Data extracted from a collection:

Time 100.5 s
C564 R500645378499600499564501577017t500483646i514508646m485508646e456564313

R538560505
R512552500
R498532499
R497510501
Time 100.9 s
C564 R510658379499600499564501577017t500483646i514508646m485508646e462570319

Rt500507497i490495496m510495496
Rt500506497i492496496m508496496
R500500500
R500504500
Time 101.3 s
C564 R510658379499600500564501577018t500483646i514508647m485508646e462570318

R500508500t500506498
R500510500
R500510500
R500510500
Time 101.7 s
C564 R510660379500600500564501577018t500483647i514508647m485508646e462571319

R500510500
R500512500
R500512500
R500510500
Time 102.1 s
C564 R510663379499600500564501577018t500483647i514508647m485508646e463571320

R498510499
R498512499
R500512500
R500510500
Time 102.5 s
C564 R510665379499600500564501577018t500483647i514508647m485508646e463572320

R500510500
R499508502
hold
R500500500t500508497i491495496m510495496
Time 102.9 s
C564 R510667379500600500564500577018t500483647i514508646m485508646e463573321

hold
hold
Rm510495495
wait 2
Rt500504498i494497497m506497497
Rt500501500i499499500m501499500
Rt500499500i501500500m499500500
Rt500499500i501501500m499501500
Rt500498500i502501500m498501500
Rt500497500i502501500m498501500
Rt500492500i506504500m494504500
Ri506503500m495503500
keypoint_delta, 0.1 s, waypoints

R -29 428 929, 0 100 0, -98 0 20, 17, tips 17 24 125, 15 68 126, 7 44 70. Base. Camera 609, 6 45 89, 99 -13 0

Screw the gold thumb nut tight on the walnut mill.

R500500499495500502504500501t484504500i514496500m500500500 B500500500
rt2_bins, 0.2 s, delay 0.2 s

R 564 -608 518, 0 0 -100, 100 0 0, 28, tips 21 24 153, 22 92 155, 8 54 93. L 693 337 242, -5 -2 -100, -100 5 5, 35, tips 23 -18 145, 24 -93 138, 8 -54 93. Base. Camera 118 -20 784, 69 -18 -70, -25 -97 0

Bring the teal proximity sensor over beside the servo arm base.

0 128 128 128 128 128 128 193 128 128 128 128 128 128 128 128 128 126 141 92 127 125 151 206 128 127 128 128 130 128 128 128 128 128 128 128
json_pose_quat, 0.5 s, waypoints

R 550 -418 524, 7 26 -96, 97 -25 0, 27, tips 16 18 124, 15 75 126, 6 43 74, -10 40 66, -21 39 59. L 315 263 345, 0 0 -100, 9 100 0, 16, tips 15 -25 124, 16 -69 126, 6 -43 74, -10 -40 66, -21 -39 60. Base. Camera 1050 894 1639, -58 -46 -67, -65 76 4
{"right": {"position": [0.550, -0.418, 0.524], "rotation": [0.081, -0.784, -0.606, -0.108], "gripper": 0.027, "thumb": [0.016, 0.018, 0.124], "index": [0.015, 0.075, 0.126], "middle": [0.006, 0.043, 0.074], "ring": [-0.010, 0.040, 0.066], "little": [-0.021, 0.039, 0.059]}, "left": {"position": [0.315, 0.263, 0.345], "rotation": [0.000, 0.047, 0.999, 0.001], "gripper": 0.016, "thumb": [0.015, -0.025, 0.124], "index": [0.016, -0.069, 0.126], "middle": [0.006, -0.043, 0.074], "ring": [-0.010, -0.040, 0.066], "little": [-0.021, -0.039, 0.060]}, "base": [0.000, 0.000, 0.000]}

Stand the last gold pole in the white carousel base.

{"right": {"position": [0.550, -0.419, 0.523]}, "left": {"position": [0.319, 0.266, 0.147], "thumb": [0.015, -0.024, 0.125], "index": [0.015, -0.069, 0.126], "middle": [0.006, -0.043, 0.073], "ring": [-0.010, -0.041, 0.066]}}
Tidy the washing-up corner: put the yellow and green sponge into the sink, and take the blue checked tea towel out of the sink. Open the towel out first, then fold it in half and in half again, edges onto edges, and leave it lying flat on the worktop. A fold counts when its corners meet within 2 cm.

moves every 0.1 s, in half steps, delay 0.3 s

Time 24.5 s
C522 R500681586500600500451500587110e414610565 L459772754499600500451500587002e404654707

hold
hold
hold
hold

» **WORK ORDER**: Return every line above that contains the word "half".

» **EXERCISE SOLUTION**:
Tidy the washing-up corner: put the yellow and green sponge into the sink, and take the blue checked tea towel out of the sink. Open the towel out first, then fold it in half and in half again, edges onto edges, and leave it lying flat on the worktop. A fold counts when its corners meet within 2 cm.
moves every 0.1 s, in half steps, delay 0.3 s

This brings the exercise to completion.